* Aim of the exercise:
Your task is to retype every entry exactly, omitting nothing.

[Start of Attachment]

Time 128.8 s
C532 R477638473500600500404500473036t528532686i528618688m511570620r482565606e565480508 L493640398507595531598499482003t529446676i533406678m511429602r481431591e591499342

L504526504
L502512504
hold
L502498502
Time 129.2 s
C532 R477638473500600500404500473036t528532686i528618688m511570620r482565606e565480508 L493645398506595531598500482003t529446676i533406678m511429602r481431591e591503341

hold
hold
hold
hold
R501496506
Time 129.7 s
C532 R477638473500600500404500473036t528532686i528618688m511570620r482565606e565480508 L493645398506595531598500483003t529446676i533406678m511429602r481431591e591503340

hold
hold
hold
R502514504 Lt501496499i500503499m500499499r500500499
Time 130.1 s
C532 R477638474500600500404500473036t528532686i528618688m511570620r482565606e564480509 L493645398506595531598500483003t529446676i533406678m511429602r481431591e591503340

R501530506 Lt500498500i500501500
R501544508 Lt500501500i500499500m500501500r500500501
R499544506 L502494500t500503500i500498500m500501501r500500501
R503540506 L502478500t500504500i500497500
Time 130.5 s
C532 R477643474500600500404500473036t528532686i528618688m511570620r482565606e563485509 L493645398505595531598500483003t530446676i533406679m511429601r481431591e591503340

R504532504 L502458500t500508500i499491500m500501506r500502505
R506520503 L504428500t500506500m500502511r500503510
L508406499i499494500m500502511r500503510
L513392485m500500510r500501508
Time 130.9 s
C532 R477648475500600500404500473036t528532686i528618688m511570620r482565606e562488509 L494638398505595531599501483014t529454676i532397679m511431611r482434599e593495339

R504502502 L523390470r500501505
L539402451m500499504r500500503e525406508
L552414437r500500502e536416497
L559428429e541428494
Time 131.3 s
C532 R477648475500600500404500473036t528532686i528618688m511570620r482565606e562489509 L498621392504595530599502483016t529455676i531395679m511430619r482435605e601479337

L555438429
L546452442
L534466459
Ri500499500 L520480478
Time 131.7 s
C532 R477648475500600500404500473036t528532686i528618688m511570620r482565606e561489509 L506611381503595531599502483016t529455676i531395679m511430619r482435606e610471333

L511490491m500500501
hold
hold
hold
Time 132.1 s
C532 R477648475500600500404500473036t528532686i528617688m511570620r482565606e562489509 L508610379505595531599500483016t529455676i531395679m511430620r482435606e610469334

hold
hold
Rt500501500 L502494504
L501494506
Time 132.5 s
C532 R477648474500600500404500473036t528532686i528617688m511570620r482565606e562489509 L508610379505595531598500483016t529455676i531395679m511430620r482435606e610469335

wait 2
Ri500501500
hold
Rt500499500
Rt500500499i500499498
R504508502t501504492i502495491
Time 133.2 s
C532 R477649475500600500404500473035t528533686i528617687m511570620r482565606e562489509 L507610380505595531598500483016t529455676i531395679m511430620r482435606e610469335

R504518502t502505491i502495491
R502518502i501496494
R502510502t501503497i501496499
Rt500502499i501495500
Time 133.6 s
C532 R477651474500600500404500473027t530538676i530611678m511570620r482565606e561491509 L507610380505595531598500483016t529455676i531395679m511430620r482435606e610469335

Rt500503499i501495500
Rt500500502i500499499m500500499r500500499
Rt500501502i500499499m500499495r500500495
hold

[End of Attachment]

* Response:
Time 128.8 s
C532 R477638473500600500404500473036t528532686i528618688m511570620r482565606e565480508 L493640398507595531598499482003t529446676i533406678m511429602r481431591e591499342

L504526504
L502512504
hold
L502498502
Time 129.2 s
C532 R477638473500600500404500473036t528532686i528618688m511570620r482565606e565480508 L493645398506595531598500482003t529446676i533406678m511429602r481431591e591503341

hold
hold
hold
hold
R501496506
Time 129.7 s
C532 R477638473500600500404500473036t528532686i528618688m511570620r482565606e565480508 L493645398506595531598500483003t529446676i533406678m511429602r481431591e591503340

hold
hold
hold
R502514504 Lt501496499i500503499m500499499r500500499
Time 130.1 s
C532 R477638474500600500404500473036t528532686i528618688m511570620r482565606e564480509 L493645398506595531598500483003t529446676i533406678m511429602r481431591e591503340

R501530506 Lt500498500i500501500
R501544508 Lt500501500i500499500m500501500r500500501
R499544506 L502494500t500503500i500498500m500501501r500500501
R503540506 L502478500t500504500i500497500
Time 130.5 s
C532 R477643474500600500404500473036t528532686i528618688m511570620r482565606e563485509 L493645398505595531598500483003t530446676i533406679m511429601r481431591e591503340

R504532504 L502458500t500508500i499491500m500501506r500502505
R506520503 L504428500t500506500m500502511r500503510
L508406499i499494500m500502511r500503510
L513392485m500500510r500501508
Time 130.9 s
C532 R477648475500600500404500473036t528532686i528618688m511570620r482565606e562488509 L494638398505595531599501483014t529454676i532397679m511431611r482434599e593495339

R504502502 L523390470r500501505
L539402451m500499504r500500503e525406508
L552414437r500500502e536416497
L559428429e541428494
Time 131.3 s
C532 R477648475500600500404500473036t528532686i528618688m511570620r482565606e562489509 L498621392504595530599502483016t529455676i531395679m511430619r482435605e601479337

L555438429
L546452442
L534466459
Ri500499500 L520480478
Time 131.7 s
C532 R477648475500600500404500473036t528532686i528618688m511570620r482565606e561489509 L506611381503595531599502483016t529455676i531395679m511430619r482435606e610471333

L511490491m500500501
hold
hold
hold
Time 132.1 s
C532 R477648475500600500404500473036t528532686i528617688m511570620r482565606e562489509 L508610379505595531599500483016t529455676i531395679m511430620r482435606e610469334

hold
hold
Rt500501500 L502494504
L501494506
Time 132.5 s
C532 R477648474500600500404500473036t528532686i528617688m511570620r482565606e562489509 L508610379505595531598500483016t529455676i531395679m511430620r482435606e610469335

wait 2
Ri500501500
hold
Rt500499500
Rt500500499i500499498
R504508502t501504492i502495491
Time 133.2 s
C532 R477649475500600500404500473035t528533686i528617687m511570620r482565606e562489509 L507610380505595531598500483016t529455676i531395679m511430620r482435606e610469335

R504518502t502505491i502495491
R502518502i501496494
R502510502t501503497i501496499
Rt500502499i501495500
Time 133.6 s
C532 R477651474500600500404500473027t530538676i530611678m511570620r482565606e561491509 L507610380505595531598500483016t529455676i531395679m511430620r482435606e610469335

Rt500503499i501495500
Rt500500502i500499499m500500499r500500499
Rt500501502i500499499m500499495r500500495
hold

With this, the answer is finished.